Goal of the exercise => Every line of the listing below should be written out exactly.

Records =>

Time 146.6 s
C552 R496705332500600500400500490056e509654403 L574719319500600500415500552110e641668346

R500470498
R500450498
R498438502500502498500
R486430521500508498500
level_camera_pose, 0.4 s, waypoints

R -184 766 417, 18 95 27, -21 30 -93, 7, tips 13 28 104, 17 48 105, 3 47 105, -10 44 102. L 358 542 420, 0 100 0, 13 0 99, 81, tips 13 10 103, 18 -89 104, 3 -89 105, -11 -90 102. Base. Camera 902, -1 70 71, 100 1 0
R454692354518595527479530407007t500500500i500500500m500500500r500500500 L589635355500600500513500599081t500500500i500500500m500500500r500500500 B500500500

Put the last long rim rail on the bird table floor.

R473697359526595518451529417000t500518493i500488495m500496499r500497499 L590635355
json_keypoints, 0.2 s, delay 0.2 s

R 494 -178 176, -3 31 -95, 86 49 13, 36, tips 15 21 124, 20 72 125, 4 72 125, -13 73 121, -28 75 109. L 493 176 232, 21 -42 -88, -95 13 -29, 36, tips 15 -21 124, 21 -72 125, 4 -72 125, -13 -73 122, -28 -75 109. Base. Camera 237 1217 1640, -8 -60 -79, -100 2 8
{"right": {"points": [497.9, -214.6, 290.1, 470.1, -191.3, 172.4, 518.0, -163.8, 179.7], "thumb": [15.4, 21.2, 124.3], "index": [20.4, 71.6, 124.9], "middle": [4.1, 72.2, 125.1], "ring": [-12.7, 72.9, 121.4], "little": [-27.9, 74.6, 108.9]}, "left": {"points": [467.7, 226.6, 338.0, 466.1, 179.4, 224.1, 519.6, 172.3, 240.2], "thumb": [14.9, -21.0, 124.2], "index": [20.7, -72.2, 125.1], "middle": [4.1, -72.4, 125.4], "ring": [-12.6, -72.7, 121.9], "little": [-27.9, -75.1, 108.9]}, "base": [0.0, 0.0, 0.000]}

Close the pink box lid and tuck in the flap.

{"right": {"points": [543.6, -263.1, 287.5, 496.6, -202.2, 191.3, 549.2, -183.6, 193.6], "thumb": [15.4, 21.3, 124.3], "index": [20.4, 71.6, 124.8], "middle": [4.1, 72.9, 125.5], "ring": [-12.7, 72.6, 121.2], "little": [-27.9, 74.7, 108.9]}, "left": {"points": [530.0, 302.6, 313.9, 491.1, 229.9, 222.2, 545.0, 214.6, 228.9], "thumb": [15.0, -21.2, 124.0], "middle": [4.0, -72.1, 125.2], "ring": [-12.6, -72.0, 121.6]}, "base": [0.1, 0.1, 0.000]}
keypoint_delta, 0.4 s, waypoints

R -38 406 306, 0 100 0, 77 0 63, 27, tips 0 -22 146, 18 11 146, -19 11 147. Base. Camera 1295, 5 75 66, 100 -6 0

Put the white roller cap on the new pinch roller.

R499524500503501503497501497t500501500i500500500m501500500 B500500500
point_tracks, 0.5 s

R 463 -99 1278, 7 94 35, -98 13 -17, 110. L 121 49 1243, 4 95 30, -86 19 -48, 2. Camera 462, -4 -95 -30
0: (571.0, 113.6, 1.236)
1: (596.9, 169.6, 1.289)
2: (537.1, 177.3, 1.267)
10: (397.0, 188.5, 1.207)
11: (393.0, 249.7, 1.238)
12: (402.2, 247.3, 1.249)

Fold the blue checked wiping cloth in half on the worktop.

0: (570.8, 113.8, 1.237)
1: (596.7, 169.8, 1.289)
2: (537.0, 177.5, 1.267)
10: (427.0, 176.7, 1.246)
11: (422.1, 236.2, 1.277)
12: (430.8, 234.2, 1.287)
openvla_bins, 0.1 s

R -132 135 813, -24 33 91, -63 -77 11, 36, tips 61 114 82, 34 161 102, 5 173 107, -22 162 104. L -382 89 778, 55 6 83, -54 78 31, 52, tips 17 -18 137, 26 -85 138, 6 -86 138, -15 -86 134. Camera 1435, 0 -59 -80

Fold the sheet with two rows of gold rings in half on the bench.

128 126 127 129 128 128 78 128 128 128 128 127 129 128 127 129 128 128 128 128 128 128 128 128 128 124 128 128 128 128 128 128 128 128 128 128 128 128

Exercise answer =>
Time 146.6 s
C552 R496705332500600500400500490056e509654403 L574719319500600500415500552110e641668346

R500470498
R500450498
R498438502500502498500
R486430521500508498500
level_camera_pose, 0.4 s, waypoints

R -184 766 417, 18 95 27, -21 30 -93, 7, tips 13 28 104, 17 48 105, 3 47 105, -10 44 102. L 358 542 420, 0 100 0, 13 0 99, 81, tips 13 10 103, 18 -89 104, 3 -89 105, -11 -90 102. Base. Camera 902, -1 70 71, 100 1 0
R454692354518595527479530407007t500500500i500500500m500500500r500500500 L589635355500600500513500599081t500500500i500500500m500500500r500500500 B500500500

Put the last long rim rail on the bird table floor.

R473697359526595518451529417000t500518493i500488495m500496499r500497499 L590635355
json_keypoints, 0.2 s, delay 0.2 s

R 494 -178 176, -3 31 -95, 86 49 13, 36, tips 15 21 124, 20 72 125, 4 72 125, -13 73 121, -28 75 109. L 493 176 232, 21 -42 -88, -95 13 -29, 36, tips 15 -21 124, 21 -72 125, 4 -72 125, -13 -73 122, -28 -75 109. Base. Camera 237 1217 1640, -8 -60 -79, -100 2 8
{"right": {"points": [497.9, -214.6, 290.1, 470.1, -191.3, 172.4, 518.0, -163.8, 179.7], "thumb": [15.4, 21.2, 124.3], "index": [20.4, 71.6, 124.9], "middle": [4.1, 72.2, 125.1], "ring": [-12.7, 72.9, 121.4], "little": [-27.9, 74.6, 108.9]}, "left": {"points": [467.7, 226.6, 338.0, 466.1, 179.4, 224.1, 519.6, 172.3, 240.2], "thumb": [14.9, -21.0, 124.2], "index": [20.7, -72.2, 125.1], "middle": [4.1, -72.4, 125.4], "ring": [-12.6, -72.7, 121.9], "little": [-27.9, -75.1, 108.9]}, "base": [0.0, 0.0, 0.000]}

Close the pink box lid and tuck in the flap.

{"right": {"points": [543.6, -263.1, 287.5, 496.6, -202.2, 191.3, 549.2, -183.6, 193.6], "thumb": [15.4, 21.3, 124.3], "index": [20.4, 71.6, 124.8], "middle": [4.1, 72.9, 125.5], "ring": [-12.7, 72.6, 121.2], "little": [-27.9, 74.7, 108.9]}, "left": {"points": [530.0, 302.6, 313.9, 491.1, 229.9, 222.2, 545.0, 214.6, 228.9], "thumb": [15.0, -21.2, 124.0], "middle": [4.0, -72.1, 125.2], "ring": [-12.6, -72.0, 121.6]}, "base": [0.1, 0.1, 0.000]}
keypoint_delta, 0.4 s, waypoints

R -38 406 306, 0 100 0, 77 0 63, 27, tips 0 -22 146, 18 11 146, -19 11 147. Base. Camera 1295, 5 75 66, 100 -6 0

Put the white roller cap on the new pinch roller.

R499524500503501503497501497t500501500i500500500m501500500 B500500500
point_tracks, 0.5 s

R 463 -99 1278, 7 94 35, -98 13 -17, 110. L 121 49 1243, 4 95 30, -86 19 -48, 2. Camera 462, -4 -95 -30
0: (571.0, 113.6, 1.236)
1: (596.9, 169.6, 1.289)
2: (537.1, 177.3, 1.267)
10: (397.0, 188.5, 1.207)
11: (393.0, 249.7, 1.238)
12: (402.2, 247.3, 1.249)

Fold the blue checked wiping cloth in half on the worktop.

0: (570.8, 113.8, 1.237)
1: (596.7, 169.8, 1.289)
2: (537.0, 177.5, 1.267)
10: (427.0, 176.7, 1.246)
11: (422.1, 236.2, 1.277)
12: (430.8, 234.2, 1.287)
openvla_bins, 0.1 s

R -132 135 813, -24 33 91, -63 -77 11, 36, tips 61 114 82, 34 161 102, 5 173 107, -22 162 104. L -382 89 778, 55 6 83, -54 78 31, 52, tips 17 -18 137, 26 -85 138, 6 -86 138, -15 -86 134. Camera 1435, 0 -59 -80

Fold the sheet with two rows of gold rings in half on the bench.

128 126 127 129 128 128 78 128 128 128 128 127 129 128 127 129 128 128 128 128 128 128 128 128 128 124 128 128 128 128 128 128 128 128 128 128 128 128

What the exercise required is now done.